Central to Amnesty's report is the case of Sofiene Didri, who was arrested at Tunis airport on September 11, 2015, after being deported from Switzerland. Police had been hunting for Didri since 2011, when he was charged with assault.
When Dridi showed up in court on 15 September, he appeared to be in good health. Following the hearing, he was transferred to Mornaguia prison, outside the capital Tunis. On September 18, Dridi's family received a call, informing them that the detainee had been taken to hospital.
After trying yet failing to visit him at the hospital, the family returned to court, only to be told Dridi had died of a heart attack.
When they went to identify his body in the morgue, the family reported seeing bruises on his face. Dridi's death certificate was dated 17 September — one day before his alleged hospital transfer. The family still has no information on the cause of death.
According to Cherni, Tunisian law enforcement authorities "are not accountable for their actions, in both criminal and disciplinary terms."
And yet the country's new constitution — adopted in January 2014 — prohibits all forms of "mental and physical torture." Article 23 of the Constitution also stipulates that, "The state protects the human dignity and physical integrity" of its citizens.
But as Cherni pointed out, the country's laws — including its penal code — have not yet been updated in light of the new constitution. Police officers in Tunisia, he noted, are still following legislation passed in 1982.
In its report, Amnesty suggests that authorities are using recent counterterrorism efforts as a pretext to justify torture.
In 2015, Tunisia was hit by a wave of terror attacks. In March, three gunmen opened fire on crowds at the Bardo National Museum in the capital Tunis, killing 24, including many foreign tourists. The attack was later claimed by the Islamic State (IS). In June, a lone gunman opened fire on tourists at a beachside hotel in the popular resort of Sousse, killing 38. In November, a suicide bomber attacked a bus carrying Tunisian presidential guards.
Tunisia currently supplies the largest contingent of foreign fighters to IS in Iraq, Syria and neighboring Libya.
Amnesty's report includes the testimonies of several Tunisians who claim to have been tortured in 2015, following their arrest on terror charges. According to the watchdog, detainees were "subjected to electric shocks, including on the genitals" and to a stress position known as the "roasted chicken" — which involves tying a detainee's hands and feet to a piece of wood.
Former detainees also stated that they had been forced to sign false confessions.

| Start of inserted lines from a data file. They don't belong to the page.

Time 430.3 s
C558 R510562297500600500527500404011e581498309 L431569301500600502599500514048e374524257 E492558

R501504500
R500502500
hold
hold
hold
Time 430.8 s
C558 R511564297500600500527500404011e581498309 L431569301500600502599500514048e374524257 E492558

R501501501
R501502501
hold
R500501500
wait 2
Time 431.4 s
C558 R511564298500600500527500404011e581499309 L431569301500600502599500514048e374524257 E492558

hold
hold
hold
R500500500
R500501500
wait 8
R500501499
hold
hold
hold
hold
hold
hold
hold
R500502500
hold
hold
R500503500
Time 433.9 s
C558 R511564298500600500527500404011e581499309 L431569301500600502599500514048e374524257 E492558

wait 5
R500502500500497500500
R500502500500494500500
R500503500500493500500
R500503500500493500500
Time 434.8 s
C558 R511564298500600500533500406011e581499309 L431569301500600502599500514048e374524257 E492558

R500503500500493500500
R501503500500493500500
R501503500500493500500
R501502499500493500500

"Because of these attacks, we have seen a rise in the use of violence by security forces over the past year," said Nina Walch, crisis coordinator for Amnesty France.

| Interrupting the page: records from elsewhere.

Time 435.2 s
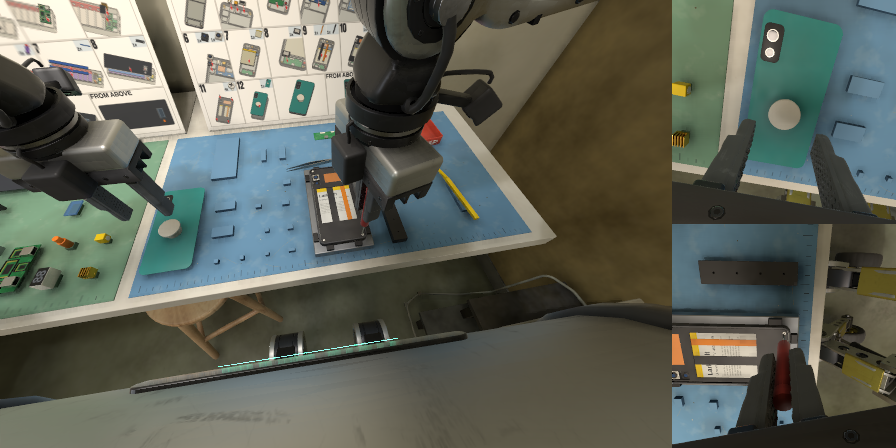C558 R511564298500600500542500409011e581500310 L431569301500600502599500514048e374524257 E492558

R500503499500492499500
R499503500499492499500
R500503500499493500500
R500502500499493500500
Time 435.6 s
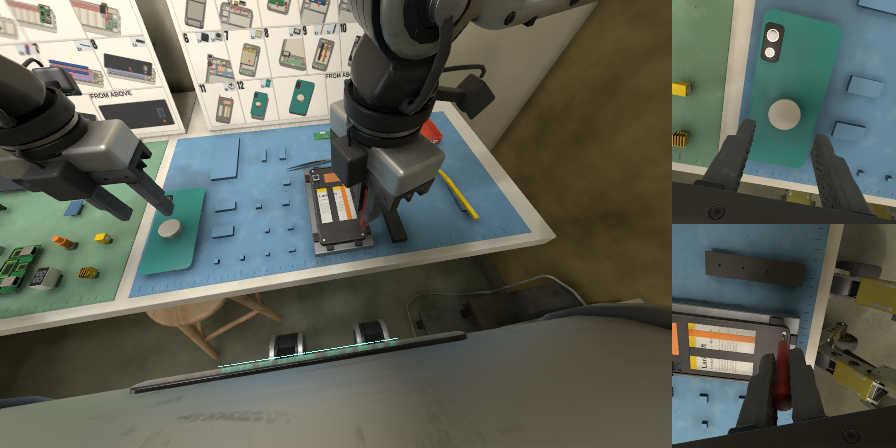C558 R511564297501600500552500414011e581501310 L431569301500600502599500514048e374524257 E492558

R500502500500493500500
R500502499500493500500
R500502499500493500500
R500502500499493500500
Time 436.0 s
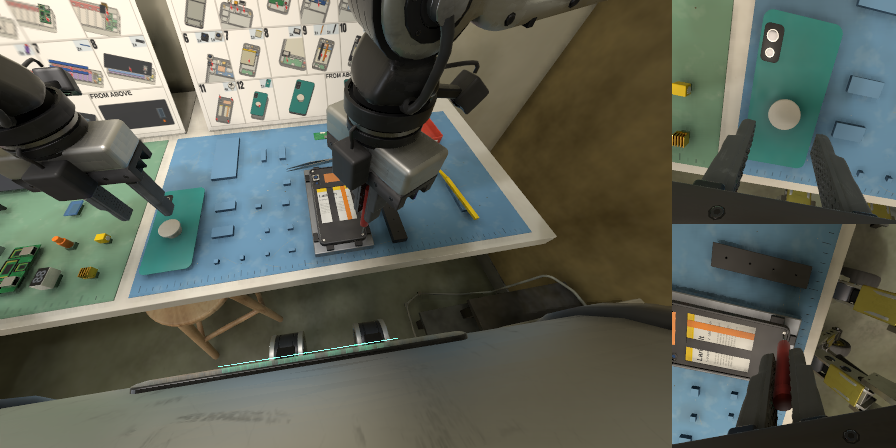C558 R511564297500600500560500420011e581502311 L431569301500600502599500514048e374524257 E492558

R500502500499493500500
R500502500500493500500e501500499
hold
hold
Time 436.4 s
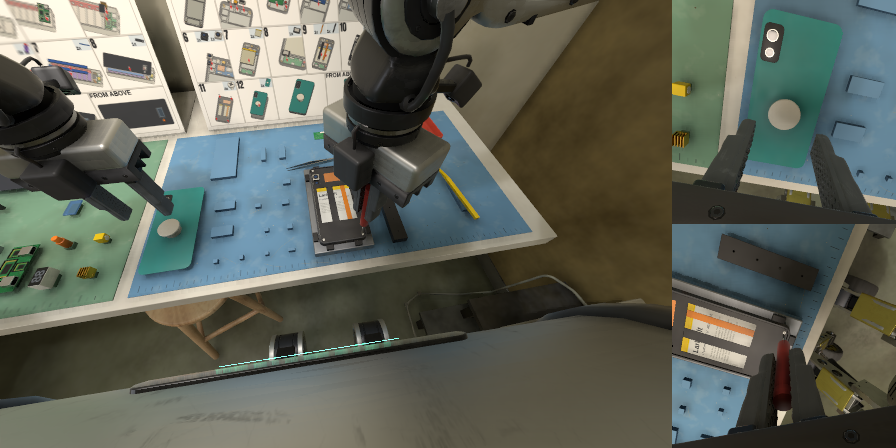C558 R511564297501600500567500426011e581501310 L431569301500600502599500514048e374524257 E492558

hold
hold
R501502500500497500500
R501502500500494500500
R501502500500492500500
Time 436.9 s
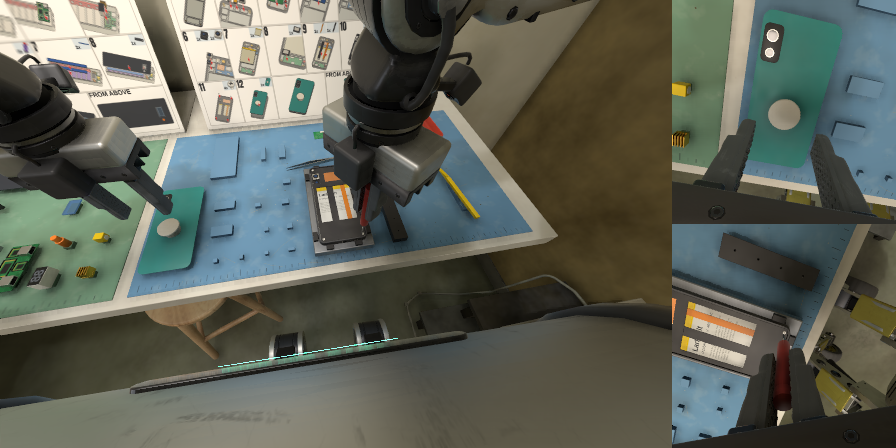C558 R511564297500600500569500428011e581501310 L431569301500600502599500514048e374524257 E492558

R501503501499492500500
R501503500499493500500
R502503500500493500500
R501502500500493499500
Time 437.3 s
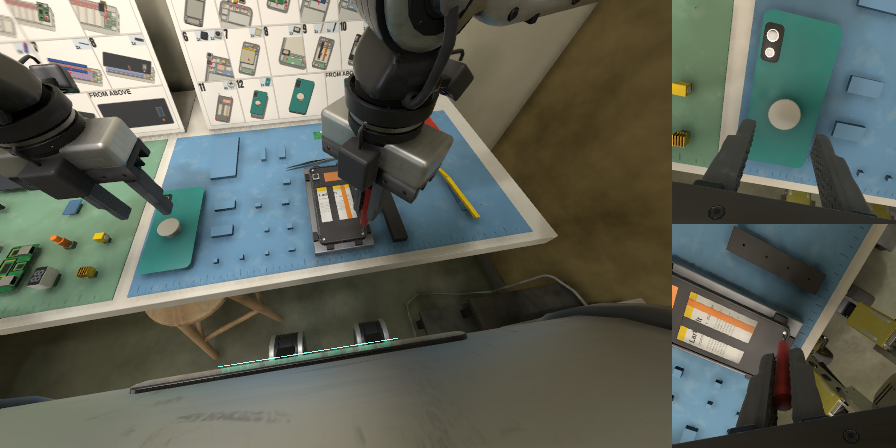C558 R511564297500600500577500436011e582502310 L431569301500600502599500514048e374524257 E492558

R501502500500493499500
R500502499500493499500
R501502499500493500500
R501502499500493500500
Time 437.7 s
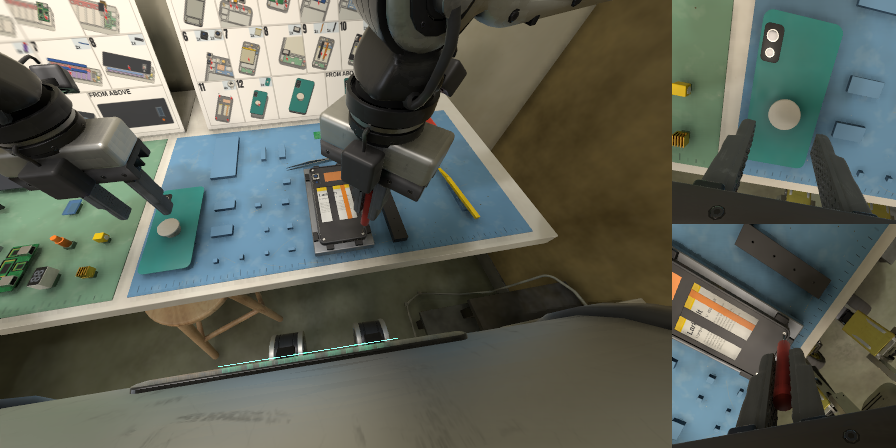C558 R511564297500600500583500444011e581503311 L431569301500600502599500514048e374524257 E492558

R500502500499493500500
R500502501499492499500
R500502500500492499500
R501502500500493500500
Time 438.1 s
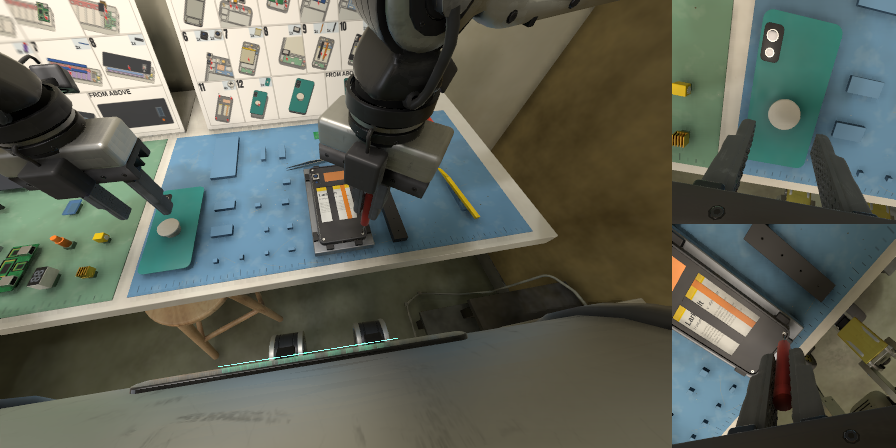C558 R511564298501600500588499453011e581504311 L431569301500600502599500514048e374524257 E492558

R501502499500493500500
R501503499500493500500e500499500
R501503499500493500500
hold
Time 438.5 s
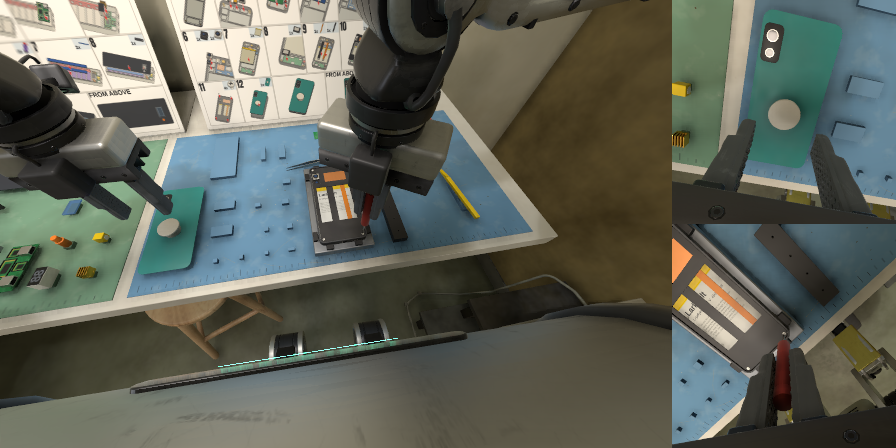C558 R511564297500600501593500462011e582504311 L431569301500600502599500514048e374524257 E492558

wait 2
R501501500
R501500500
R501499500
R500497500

New counterterrorism legislation introduced in July 2015 allows authorities to detain suspects from six to 15 days, which, according to Walch, "significantly increases the chance of torture." The new law adheres to an "overly broad definition of terrorism," that could easily include any protest that led to clashes, she said.
Walch also highlighted the harmful effects of the state of emergency, which was declared following the Sousse attack. After being lifted in October, the state of emergency was reintroduced in the wake of the November attack.

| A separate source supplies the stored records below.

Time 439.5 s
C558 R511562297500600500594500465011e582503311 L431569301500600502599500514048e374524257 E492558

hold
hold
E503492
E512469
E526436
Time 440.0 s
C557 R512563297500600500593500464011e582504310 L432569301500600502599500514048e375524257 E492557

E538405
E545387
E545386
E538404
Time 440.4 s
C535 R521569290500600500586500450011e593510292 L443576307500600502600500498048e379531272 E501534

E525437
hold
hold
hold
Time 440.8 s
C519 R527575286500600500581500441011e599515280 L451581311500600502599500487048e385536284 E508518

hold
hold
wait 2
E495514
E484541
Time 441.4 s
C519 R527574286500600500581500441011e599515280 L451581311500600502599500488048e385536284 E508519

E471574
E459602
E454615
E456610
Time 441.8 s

Under the state of emergency, the government's ability to limit the freedom of the press and to crack down on public gatherings has been greatly increased.
And yet five years on, Tunisia — the cradle of the Arab revolt — remains the only relative success story of the movement. Other countries like Libya, Egypt, Syria or Bahrain, have not been so successful in transitioning to democracy.
In 2015, the Nobel Committee awarded the Peace Prize to the Tunisian National Dialogue Quartet, for "its decisive contribution to the building of a pluralistic democracy in Tunisia in the wake of the Jasmine Revolution of 2011."
"In order to bring about real change, Tunisia needs to implement the legal reforms and break the vicious cycle of impunity," said Walch. "There are people who carried out killings during the 2011 protests that still haven't been sentenced."